Matt went back to his Bug and got behind the wheel and turned to Mrs. Glover.

"What happens now?" she asked.

"I know one of the Homicide detectives. He's fixed it so that we can go to the Roundhouse now, before the crowd gets there, and make our statements."

"But I didn't see anything."

"That's your statement. And they'll want to know about your car."

"What am I going to do about my car?"

"They'll want to take pictures of it. Maybe, if we're lucky, we can get them to turn it loose when they're finished. We can ask."

"What would have happened if you weren't here?"

"They'd have taken you, when they got around to it, to the Roundhouse in a car."

"What's this 'Roundhouse' you keep talking about?"

"The Police Administration Building. At 8^th and Race. That's where Homicide is." He paused. "You all right, Mrs. Glover?"

"I'll be all right," she said.

He started the Bug and drove downtown to the Roundhouse.

****

It was quarter to twelve when they left. Captain Quaire, the commanding officer of Homicide, had come in, and he authorized the release of Mrs. Glover's car to her when the Mobile Crime Lab was through with it.

When they got back to the Acme parking lot, they were told that it would be at least an hour before the car could be released.

"I'm sorry," Matt told Mrs. Glover. "But that's the way it is. I' ll take you home and then bring you back in an hour."

"You're sweet, Matt. I appreciate all this," Mrs. Glover said, and touched his arm.

He started the car and asked her where she lived. She gave him an address in Upper Darby Township.

"It's not far," Mrs. Glover said. "But I appreciate the offer to take me back there."

"I'll take your husband back," Matt said. "What you should do is make yourself a stiff drink, and then go to bed, and forget this whole thing."

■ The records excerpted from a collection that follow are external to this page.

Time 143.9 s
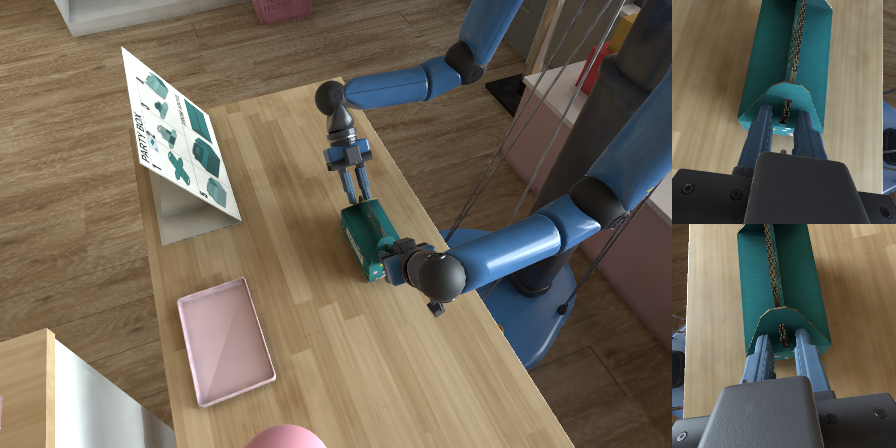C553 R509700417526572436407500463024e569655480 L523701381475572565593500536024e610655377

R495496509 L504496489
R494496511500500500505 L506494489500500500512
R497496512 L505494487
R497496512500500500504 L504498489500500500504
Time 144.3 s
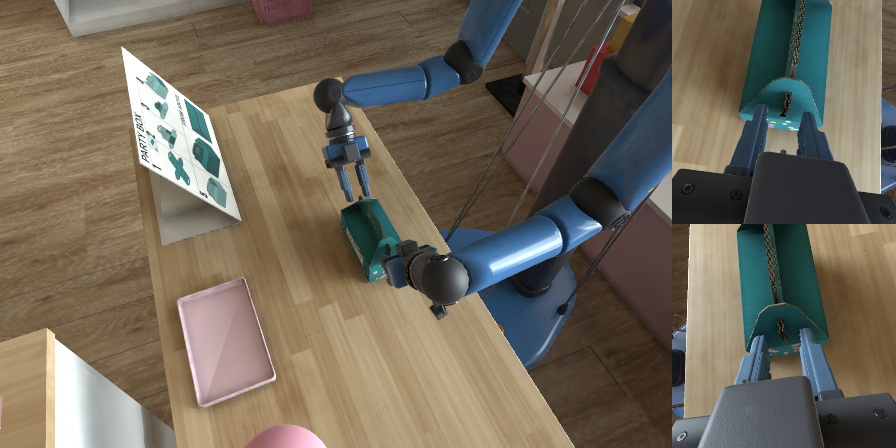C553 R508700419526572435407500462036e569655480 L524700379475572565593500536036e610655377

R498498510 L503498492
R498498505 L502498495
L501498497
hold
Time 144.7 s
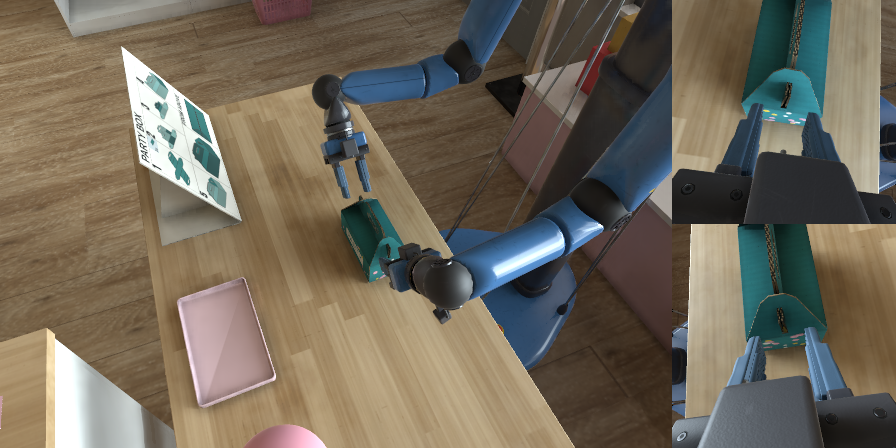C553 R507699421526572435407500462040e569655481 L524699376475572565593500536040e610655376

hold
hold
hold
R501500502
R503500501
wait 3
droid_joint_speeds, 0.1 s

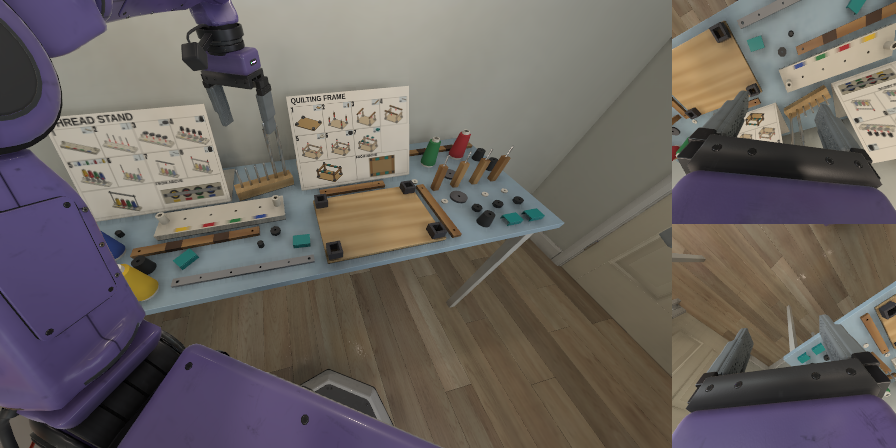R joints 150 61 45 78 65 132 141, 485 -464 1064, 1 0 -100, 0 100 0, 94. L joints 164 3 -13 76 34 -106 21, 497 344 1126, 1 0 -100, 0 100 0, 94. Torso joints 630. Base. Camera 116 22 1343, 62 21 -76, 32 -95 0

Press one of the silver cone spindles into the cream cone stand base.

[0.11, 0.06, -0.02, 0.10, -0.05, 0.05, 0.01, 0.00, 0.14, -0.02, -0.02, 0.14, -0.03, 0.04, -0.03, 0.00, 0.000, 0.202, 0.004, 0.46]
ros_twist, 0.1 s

He saw they had crossed into Upper Darby Township. "You're going to have to start giving me directions."

****

It was a fairly nice ranch house in a subdivision, the sort of house he would have expected people like the Glovers to have. He remembered hearing that Mr. Glover, probablyDoctor Glover, was some sort of professor. There was a light on in the carport, and there were lights in the living room, behind the curtain that covered the picture window.

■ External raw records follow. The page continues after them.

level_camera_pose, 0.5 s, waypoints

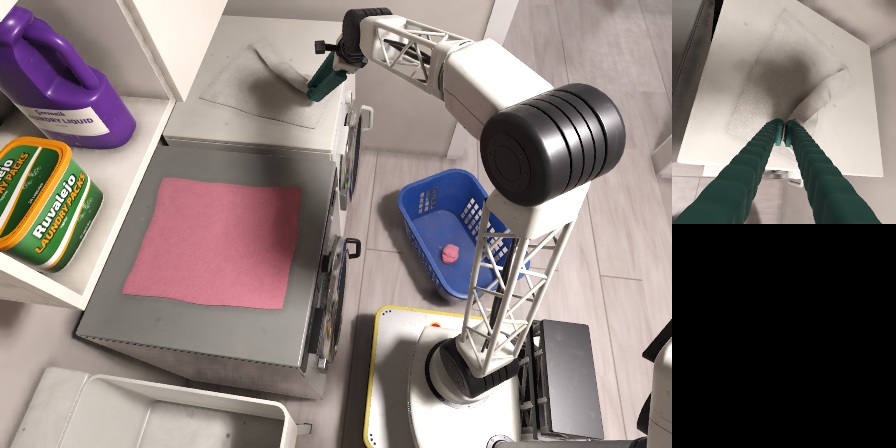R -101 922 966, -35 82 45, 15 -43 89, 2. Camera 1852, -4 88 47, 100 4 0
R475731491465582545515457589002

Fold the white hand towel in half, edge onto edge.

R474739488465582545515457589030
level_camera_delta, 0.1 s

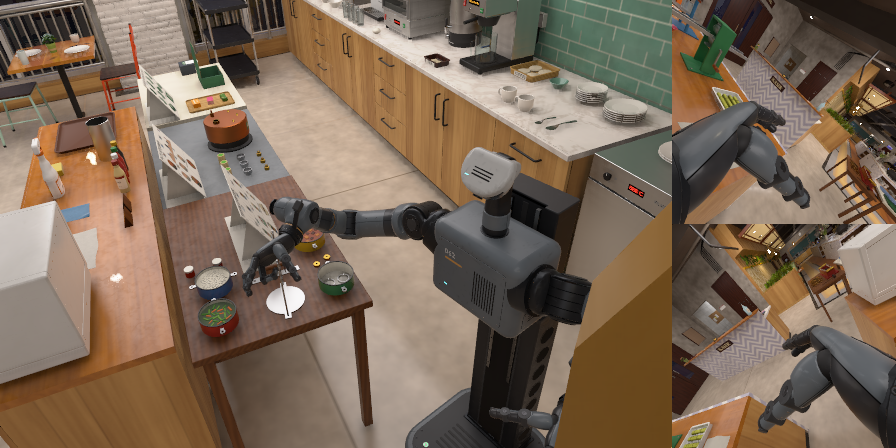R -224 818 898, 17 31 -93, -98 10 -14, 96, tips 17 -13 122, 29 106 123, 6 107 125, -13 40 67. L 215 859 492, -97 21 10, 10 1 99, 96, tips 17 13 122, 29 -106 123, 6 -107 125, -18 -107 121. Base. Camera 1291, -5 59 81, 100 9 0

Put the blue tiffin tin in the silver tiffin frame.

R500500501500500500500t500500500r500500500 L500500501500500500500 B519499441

"I don't see a car," Matt said. "It looks like Dr. Glover's not home."

"Not here, he's not," Mrs. Glover said, more than a little bitterly.

Oh!

"Could you use one of those stiff drinks you recommended for me?" Mrs. Glover asked. "Or are you on duty?"

"Yes, ma'am."

"Well, you're going to have to watch while I have one, I'm afraid. I'm shaking like a leaf."

"I meant that 'no drinking on duty' business is only in the movies, or on TV cop shows. And anyway I'm not. On duty, I mean."

She got out of the car and went to the door that opened off the carport into the kitchen. He followed her inside. She snapped on fluorescent lights and pulled open a cabinet over the sink.